22 de Janeiro / “eu sou brasileiro”
Vinte e dois
O ‘desbocado’ Antonio Carlos de Brito aparece aqui mais comportado do que nunca. Nos versos a seguir, ele toma emprestado o principal tema deste Blog – IDENTIDADE – e em 10 linhas ilustra a afirmação que nos inquieta: “sou brasileiro”. Vamos ouvir:
HÁ UMA GOTA DE SANGUE NO CARTÃO-POSTAL
Eu sou manhoso eu sou brasileiro
Finjo que vou mas não vou minha janela é
A moldura do luar do sertão
A verde mata nos olhos verdes da mulata
sou brasileiro e manhoso por isso dentro
da noite e de meu quarto fico cismando na beira
[de um rio
na imensa solidão de latidos e araras
lívido
de medo e de amor
(HÁ UMA GOTA DE SANGUE NO CARTÃO-POSTAL – Antonio Carlos de Brito )
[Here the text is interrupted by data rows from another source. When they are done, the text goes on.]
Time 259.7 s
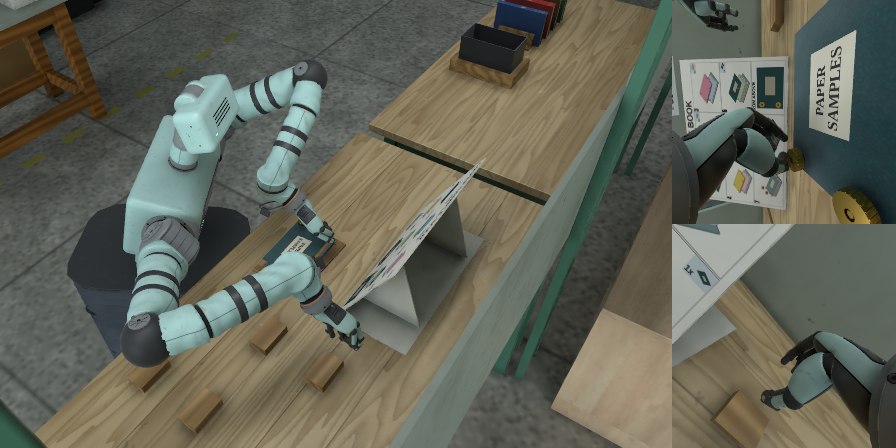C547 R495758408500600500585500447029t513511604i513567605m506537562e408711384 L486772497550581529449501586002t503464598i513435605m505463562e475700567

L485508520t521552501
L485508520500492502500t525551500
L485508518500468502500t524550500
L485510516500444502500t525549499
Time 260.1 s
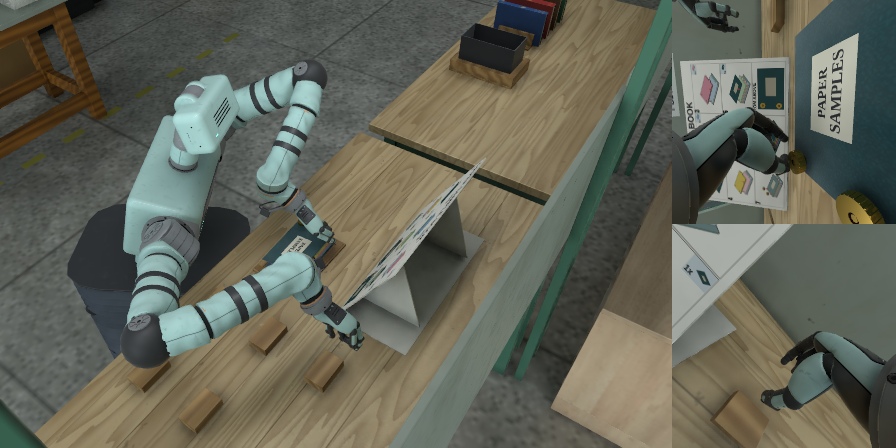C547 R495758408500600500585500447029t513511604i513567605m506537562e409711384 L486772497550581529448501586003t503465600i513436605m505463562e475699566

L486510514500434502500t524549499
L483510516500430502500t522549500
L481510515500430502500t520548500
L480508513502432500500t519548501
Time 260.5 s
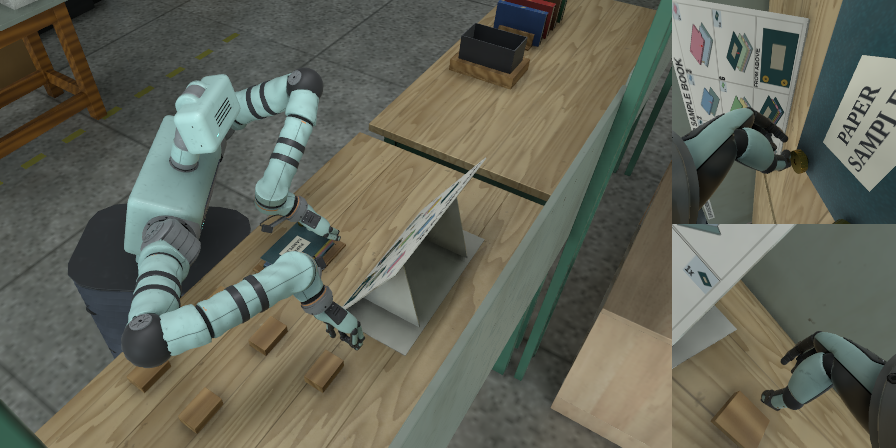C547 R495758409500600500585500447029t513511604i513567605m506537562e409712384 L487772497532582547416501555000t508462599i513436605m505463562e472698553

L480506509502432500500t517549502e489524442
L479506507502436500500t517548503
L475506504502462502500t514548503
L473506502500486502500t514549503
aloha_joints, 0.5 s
21 de Janeiro / Sábado Sarau
Vinte um
Neste sítio recebo não só a visita de nomes ilustres, mas, alguns leitores inspiradíssimos e desconhecidos (pelo menos por enquanto) que andam deixando por aqui a sua palavra. A poesia deles enriquece demais essa brasilidade que é toda nossa.
É o caso do Igor José. Ele me enviou um livro inédito de sua autoria cheio de poemas. Os versos que vamos ler agora fazem parte dessa sua estreia. Vejam aí:
NA ESQUINA
Na esquina o poema me espera
Em cada árvore,
Em qualquer direção.
Na rua o poema me espreita
Atrás dos postes
Em cada curva.
Na esquina da rua o poema se revela
Em todo ato,
Em cada fato.
No poema a esquina é o meu lugar,
Na rua o poema é o meu luar,
O poema me espera e me espreita
Na rua, na esquina, em todo lugar.
( do livro “Não sei ser poeta” – Igor José)
A gentileza de José inspirou uma nova ideia para o nosso Blog. Que tal fazermos no sétimo dia da semana, o “Sábado Sarau”? Taí! Você pode enviar suas poesias, músicas, danças, pinturas, qualquer arte, que publicarei aqui para todo mundo ver.
Enviem seus devaneios, pensamentos, na métrica ou fora da métrica, em versos livres ou alexandrinos, não interessa a técnica apenas a verdade. Enviem!
Para isso, escolha:
Carta
Av. Fortaleza 1500 Ap 203
CEP 29101 575
Bairro Itapoã Vila Velha – ES
A/C Marcos Almeida
20 de Janeiro / Murilo Mendes
Vinte
Parece que descobri um gênio. Estou aqui espantado com sua capacidade de produzir linguagem , de falar da Eternidade, de nos distraír com sua imagética. Senhoras e senhores, diretamente de Juiz de Fora: Murilo Mendes.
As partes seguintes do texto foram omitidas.